The RICS Home Condition Report is a more recent arrival on the scene. They’re primarily aimed at prospective vendors looking for an independent assessment of their property prior to putting it on the market — similar to the Scottish Home Report. Pitched at the budget end, they assess the general condition of the main components of the property and should identify significant defects. But unlike the HomeBuyer Report and the building survey, they do not contain repair advice; they also exclude market valuations and insurance reinstatement costs.

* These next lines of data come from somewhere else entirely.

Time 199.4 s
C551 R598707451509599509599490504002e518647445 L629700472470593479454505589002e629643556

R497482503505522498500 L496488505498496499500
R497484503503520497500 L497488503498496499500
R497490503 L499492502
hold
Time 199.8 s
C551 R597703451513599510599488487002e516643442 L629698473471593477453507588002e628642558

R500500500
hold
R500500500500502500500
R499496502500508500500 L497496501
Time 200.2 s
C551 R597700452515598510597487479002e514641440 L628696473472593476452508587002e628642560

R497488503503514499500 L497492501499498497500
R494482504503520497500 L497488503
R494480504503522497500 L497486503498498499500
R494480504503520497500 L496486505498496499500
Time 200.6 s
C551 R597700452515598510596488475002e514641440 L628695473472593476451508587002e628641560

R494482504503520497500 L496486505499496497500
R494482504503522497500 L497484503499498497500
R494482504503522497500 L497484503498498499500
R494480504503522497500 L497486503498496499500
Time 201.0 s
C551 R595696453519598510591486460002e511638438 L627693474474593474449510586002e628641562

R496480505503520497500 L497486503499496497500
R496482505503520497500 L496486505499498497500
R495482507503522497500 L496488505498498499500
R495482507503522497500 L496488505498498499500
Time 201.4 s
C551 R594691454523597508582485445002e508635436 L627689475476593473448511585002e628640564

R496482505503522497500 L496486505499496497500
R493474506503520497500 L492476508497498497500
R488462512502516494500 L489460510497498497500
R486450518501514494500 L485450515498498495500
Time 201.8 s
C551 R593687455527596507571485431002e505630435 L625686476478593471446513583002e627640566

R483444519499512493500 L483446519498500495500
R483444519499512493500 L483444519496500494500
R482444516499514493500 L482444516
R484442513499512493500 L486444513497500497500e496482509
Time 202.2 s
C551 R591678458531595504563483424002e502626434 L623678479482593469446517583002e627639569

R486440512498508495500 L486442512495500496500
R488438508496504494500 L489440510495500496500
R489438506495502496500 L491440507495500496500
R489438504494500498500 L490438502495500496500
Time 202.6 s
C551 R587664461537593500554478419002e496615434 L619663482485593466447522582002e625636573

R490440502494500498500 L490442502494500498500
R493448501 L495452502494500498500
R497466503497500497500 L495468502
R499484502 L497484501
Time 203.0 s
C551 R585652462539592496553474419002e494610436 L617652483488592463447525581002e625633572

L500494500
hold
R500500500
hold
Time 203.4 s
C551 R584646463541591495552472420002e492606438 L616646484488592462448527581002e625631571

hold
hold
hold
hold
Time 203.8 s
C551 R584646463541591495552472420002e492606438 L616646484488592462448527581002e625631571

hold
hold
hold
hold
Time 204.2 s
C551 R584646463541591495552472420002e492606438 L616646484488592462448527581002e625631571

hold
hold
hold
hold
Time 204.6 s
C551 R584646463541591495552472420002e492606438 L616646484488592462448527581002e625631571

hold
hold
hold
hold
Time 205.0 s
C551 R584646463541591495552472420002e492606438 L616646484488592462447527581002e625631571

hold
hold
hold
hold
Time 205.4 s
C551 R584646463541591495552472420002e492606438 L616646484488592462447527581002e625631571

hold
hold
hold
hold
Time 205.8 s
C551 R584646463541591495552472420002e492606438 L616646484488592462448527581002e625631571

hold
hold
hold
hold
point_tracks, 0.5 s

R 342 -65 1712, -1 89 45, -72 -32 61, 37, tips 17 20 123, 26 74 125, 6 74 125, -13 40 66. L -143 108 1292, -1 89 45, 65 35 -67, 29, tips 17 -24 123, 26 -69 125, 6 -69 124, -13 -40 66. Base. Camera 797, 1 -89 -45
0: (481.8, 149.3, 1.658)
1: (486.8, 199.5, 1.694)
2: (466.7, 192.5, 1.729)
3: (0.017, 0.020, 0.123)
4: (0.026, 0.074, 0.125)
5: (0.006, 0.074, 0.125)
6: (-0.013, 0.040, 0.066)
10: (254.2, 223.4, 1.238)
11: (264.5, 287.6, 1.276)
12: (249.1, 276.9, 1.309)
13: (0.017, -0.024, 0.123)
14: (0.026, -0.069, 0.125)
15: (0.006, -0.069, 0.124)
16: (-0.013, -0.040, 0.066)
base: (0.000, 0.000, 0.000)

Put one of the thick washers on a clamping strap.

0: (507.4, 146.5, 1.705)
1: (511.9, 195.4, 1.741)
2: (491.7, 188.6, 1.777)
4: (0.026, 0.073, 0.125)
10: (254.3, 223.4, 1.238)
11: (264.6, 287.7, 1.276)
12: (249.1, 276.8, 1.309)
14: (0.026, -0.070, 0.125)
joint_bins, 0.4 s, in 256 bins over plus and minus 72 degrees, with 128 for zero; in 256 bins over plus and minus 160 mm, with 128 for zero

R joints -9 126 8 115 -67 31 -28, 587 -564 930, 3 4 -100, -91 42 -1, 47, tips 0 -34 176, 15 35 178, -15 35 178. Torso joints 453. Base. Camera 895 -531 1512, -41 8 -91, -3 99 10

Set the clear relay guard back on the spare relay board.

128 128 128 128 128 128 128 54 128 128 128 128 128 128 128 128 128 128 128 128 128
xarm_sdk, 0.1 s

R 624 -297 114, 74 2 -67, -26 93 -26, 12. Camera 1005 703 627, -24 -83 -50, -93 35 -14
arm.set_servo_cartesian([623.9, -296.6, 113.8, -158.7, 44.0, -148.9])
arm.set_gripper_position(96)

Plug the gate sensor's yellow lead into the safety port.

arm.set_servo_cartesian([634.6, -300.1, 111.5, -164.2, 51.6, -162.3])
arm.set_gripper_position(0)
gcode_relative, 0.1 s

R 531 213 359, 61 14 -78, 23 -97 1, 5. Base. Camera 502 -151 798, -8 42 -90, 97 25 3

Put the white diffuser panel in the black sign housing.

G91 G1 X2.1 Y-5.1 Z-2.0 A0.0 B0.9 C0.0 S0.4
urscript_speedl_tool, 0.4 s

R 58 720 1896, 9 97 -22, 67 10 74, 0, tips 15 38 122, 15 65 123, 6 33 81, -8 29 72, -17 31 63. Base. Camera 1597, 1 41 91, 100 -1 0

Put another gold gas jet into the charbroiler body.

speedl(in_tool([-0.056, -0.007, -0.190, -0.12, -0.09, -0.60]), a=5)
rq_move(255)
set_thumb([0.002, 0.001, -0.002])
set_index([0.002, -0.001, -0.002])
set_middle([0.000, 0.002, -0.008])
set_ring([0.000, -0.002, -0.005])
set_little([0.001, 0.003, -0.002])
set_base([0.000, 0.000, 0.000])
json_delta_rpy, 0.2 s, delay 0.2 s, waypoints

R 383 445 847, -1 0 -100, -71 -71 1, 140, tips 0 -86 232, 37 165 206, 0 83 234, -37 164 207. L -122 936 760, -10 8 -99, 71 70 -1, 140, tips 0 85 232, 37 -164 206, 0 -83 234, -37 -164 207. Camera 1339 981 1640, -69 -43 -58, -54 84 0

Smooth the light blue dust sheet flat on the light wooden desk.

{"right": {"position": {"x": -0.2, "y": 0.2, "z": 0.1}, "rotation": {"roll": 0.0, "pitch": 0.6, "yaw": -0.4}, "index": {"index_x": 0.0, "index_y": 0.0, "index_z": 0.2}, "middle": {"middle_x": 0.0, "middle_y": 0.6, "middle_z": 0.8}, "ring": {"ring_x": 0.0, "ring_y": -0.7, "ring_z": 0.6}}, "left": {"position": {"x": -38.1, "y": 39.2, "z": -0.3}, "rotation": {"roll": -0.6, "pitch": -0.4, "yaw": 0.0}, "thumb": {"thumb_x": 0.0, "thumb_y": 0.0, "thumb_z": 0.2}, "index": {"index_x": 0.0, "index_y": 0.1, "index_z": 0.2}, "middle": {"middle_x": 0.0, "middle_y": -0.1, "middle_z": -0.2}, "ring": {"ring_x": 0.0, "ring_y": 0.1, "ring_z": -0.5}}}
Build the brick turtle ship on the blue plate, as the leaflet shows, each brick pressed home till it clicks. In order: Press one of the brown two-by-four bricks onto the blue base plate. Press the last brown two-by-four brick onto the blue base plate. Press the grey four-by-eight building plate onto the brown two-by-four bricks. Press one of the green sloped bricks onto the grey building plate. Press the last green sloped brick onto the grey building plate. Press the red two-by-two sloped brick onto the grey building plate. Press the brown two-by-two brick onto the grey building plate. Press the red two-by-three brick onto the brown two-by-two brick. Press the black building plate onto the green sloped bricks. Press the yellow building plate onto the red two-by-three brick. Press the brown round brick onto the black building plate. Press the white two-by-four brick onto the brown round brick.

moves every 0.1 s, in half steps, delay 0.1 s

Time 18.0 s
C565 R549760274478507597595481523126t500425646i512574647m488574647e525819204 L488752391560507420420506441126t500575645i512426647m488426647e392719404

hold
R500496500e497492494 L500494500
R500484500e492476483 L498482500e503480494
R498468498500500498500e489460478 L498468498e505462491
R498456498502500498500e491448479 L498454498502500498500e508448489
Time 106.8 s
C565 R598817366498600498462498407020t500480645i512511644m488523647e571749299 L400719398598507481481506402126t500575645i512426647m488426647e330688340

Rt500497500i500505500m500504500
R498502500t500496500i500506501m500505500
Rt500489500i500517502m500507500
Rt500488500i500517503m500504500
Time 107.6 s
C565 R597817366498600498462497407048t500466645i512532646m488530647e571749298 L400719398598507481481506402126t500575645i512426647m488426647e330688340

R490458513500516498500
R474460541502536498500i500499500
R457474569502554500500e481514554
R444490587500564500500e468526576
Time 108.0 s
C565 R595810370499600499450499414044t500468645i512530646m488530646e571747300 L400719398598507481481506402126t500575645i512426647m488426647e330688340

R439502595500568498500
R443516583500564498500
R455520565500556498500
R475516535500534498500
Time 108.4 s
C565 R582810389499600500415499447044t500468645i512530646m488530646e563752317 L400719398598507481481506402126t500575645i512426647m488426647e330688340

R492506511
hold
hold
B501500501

Getting the Most From Your Survey
Regardless of the type you opt for, there are some key steps to ensuring you get the best out of your survey:
- Appoint an experienced, independent local surveyor or small firm. With some larger ‘points-driven’ corporate firms, employees may be under pressure to turn around relatively high volumes of work in a short timescale.
- Mindful of their legal liability, surveyors can sometimes be guilty of describing relatively minor blemishes in faintly alarming terms. If this is the case, contact your surveyor soon after the event to talk it through. This will put any perplexing defects into perspective in terms of what is actually fairly ‘normal’ in old houses, compared with new builds.
- Be prepared for a survey to recommend follow-up diagnostic reports. A structural engineer’s report may be advised in cases where there is evidence of significant movement. Specialist reports are common for testing services such as electrics and drains too, which are not usually included in the survey. Be wary of free specialist ‘surveys’ from sales-driven firms (especially timber and damp contractors) who have a vested interest in finding ‘problems’.
Beware the Lender
Mortgage lenders sometimes impose ‘essential repairs’ and retentions. But this may come about because lenders require their appointed firms of valuers to use prescribed ‘standard phrases’ in their valuation reports.
These can sometimes trigger follow-up inspections and inappropriate treatments, which may be damaging for historic buildings. Obtaining a second opinion from a qualified professional can help get unnecessary conditions revoked.